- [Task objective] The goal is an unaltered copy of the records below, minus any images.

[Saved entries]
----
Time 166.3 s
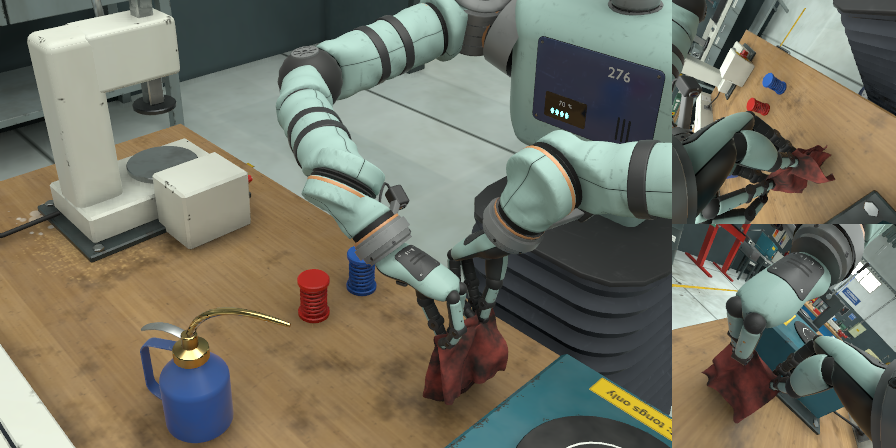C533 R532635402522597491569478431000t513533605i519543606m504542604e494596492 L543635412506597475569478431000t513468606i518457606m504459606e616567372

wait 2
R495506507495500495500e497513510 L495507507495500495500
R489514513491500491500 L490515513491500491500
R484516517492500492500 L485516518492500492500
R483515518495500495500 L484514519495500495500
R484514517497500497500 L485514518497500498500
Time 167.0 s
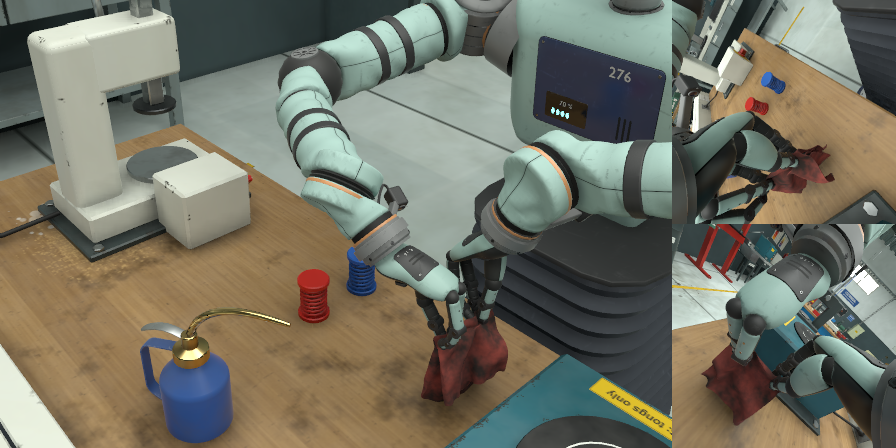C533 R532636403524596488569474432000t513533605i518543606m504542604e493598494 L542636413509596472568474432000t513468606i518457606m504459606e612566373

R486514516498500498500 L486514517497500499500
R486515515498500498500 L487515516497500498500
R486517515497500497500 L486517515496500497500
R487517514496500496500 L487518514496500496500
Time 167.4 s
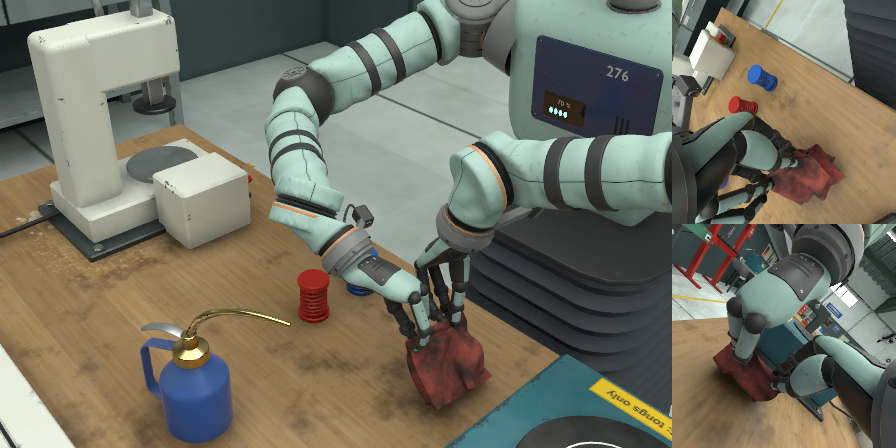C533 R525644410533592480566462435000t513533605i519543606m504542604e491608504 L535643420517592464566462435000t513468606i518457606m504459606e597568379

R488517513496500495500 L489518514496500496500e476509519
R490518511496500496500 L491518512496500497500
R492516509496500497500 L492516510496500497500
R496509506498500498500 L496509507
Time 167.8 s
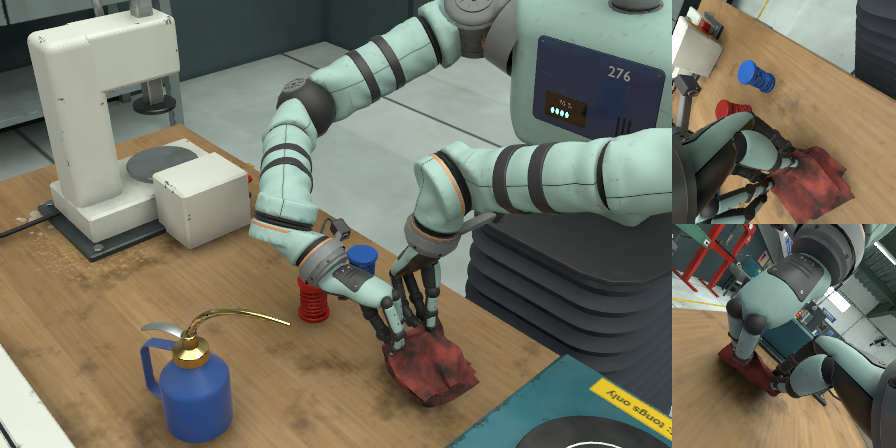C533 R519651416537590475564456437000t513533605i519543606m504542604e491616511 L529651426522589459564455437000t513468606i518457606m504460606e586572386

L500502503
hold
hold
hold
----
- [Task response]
Time 166.3 s
C533 R532635402522597491569478431000t513533605i519543606m504542604e494596492 L543635412506597475569478431000t513468606i518457606m504459606e616567372

wait 2
R495506507495500495500e497513510 L495507507495500495500
R489514513491500491500 L490515513491500491500
R484516517492500492500 L485516518492500492500
R483515518495500495500 L484514519495500495500
R484514517497500497500 L485514518497500498500
Time 167.0 s
C533 R532636403524596488569474432000t513533605i518543606m504542604e493598494 L542636413509596472568474432000t513468606i518457606m504459606e612566373

R486514516498500498500 L486514517497500499500
R486515515498500498500 L487515516497500498500
R486517515497500497500 L486517515496500497500
R487517514496500496500 L487518514496500496500
Time 167.4 s
C533 R525644410533592480566462435000t513533605i519543606m504542604e491608504 L535643420517592464566462435000t513468606i518457606m504459606e597568379

R488517513496500495500 L489518514496500496500e476509519
R490518511496500496500 L491518512496500497500
R492516509496500497500 L492516510496500497500
R496509506498500498500 L496509507
Time 167.8 s
C533 R519651416537590475564456437000t513533605i519543606m504542604e491616511 L529651426522589459564455437000t513468606i518457606m504460606e586572386

L500502503
hold
hold
hold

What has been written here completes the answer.